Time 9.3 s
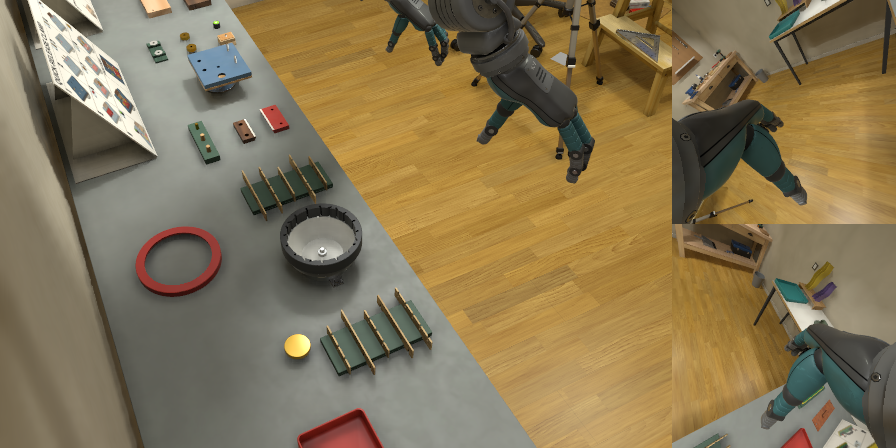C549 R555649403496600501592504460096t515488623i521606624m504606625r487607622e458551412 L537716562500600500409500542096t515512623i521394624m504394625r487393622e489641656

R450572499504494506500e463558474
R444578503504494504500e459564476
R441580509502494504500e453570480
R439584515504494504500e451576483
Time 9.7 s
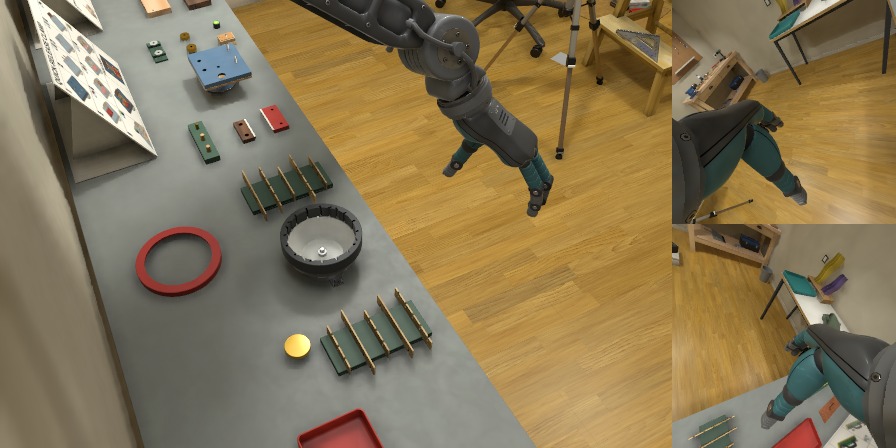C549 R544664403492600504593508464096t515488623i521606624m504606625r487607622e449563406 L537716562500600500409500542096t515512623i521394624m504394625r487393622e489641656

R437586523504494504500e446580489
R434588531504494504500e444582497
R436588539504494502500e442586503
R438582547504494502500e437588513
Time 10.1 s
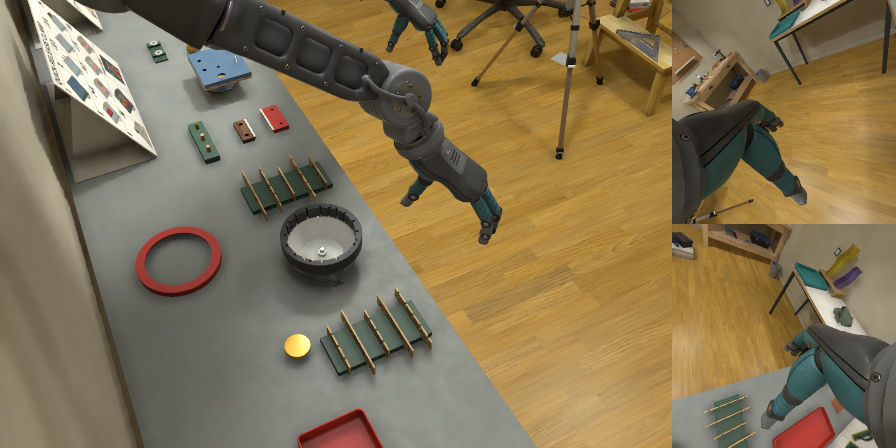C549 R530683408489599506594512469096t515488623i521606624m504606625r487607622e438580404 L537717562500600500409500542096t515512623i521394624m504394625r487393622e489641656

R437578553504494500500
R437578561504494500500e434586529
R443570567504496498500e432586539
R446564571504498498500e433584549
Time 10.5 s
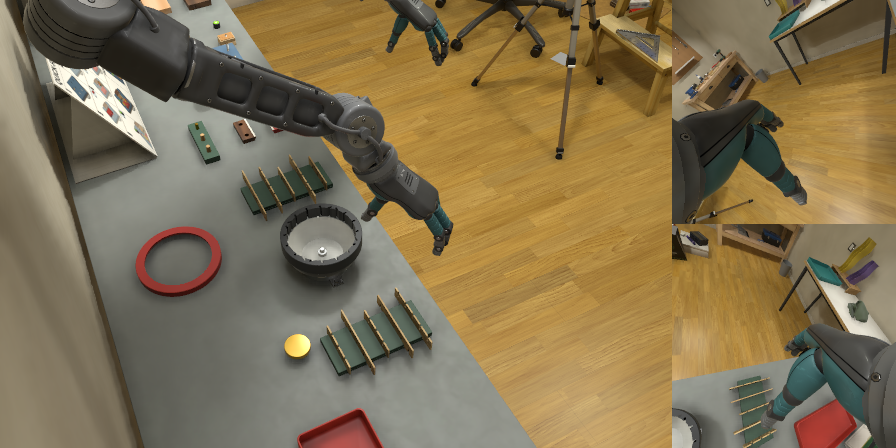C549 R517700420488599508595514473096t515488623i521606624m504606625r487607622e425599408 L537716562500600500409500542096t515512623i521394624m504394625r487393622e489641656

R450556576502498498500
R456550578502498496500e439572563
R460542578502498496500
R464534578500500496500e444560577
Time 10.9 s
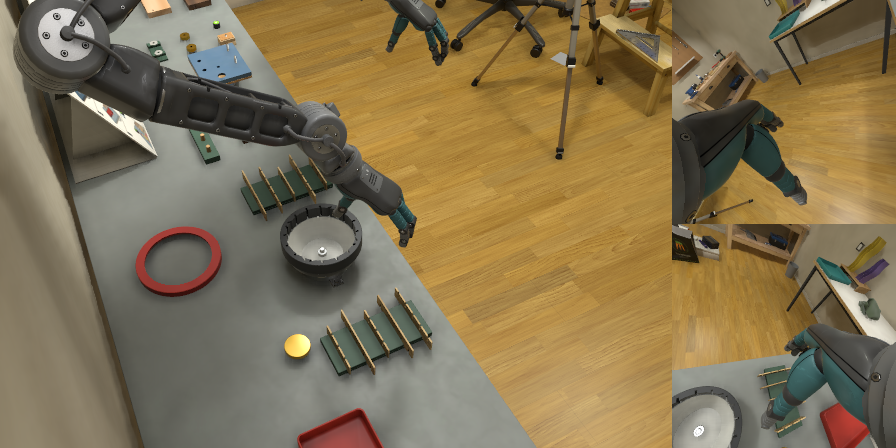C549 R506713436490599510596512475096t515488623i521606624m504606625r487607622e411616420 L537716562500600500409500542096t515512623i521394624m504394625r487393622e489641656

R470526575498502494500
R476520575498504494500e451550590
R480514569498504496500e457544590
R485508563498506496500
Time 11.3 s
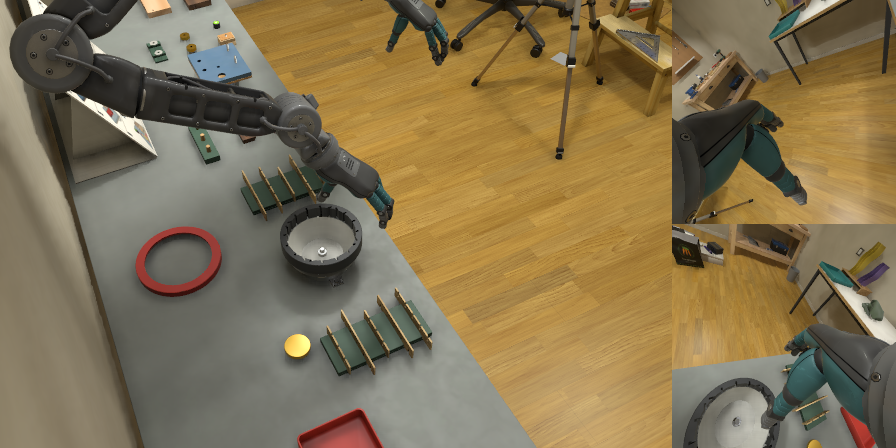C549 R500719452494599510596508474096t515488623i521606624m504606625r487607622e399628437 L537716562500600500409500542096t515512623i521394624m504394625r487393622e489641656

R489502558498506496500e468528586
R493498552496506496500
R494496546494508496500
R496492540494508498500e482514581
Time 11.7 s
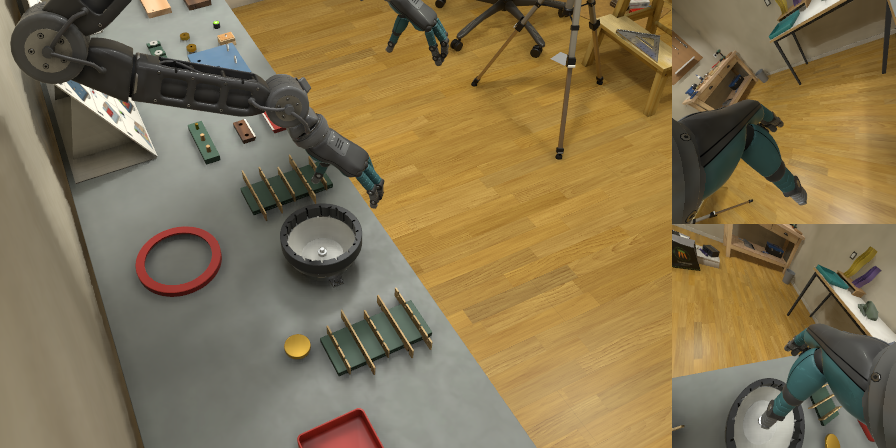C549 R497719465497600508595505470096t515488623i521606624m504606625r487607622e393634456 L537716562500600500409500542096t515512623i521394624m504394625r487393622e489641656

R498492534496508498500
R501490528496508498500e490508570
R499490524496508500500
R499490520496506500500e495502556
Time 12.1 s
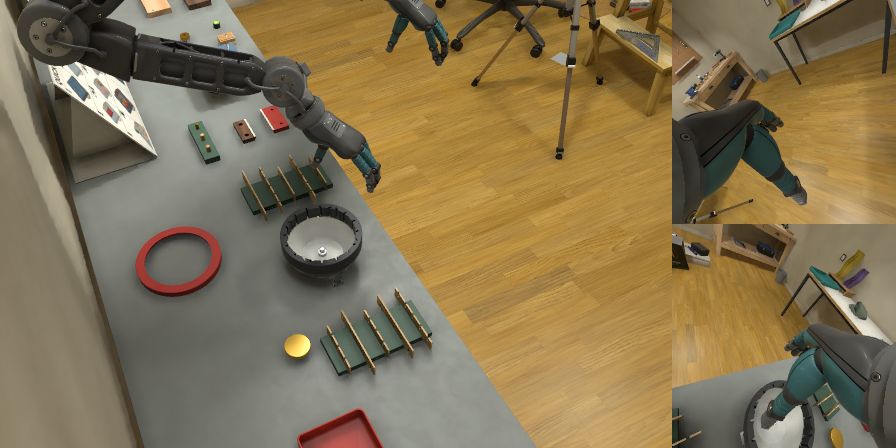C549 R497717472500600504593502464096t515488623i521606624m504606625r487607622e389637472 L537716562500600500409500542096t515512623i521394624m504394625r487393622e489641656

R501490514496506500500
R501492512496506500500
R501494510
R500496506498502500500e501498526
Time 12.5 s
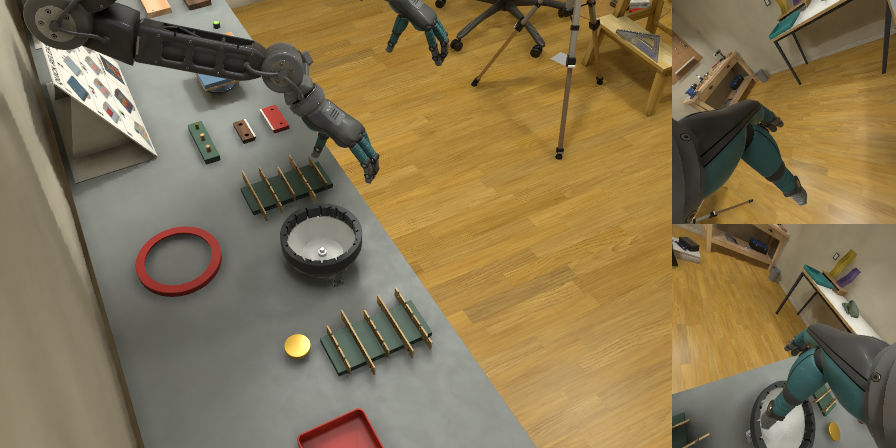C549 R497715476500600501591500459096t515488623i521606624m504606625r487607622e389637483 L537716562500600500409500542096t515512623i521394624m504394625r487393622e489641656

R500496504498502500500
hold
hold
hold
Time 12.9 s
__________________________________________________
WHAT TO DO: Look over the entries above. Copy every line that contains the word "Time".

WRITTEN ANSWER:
Time 9.3 s
Time 9.7 s
Time 10.1 s
Time 10.5 s
Time 10.9 s
Time 11.3 s
Time 11.7 s
Time 12.1 s
Time 12.5 s
Time 12.9 s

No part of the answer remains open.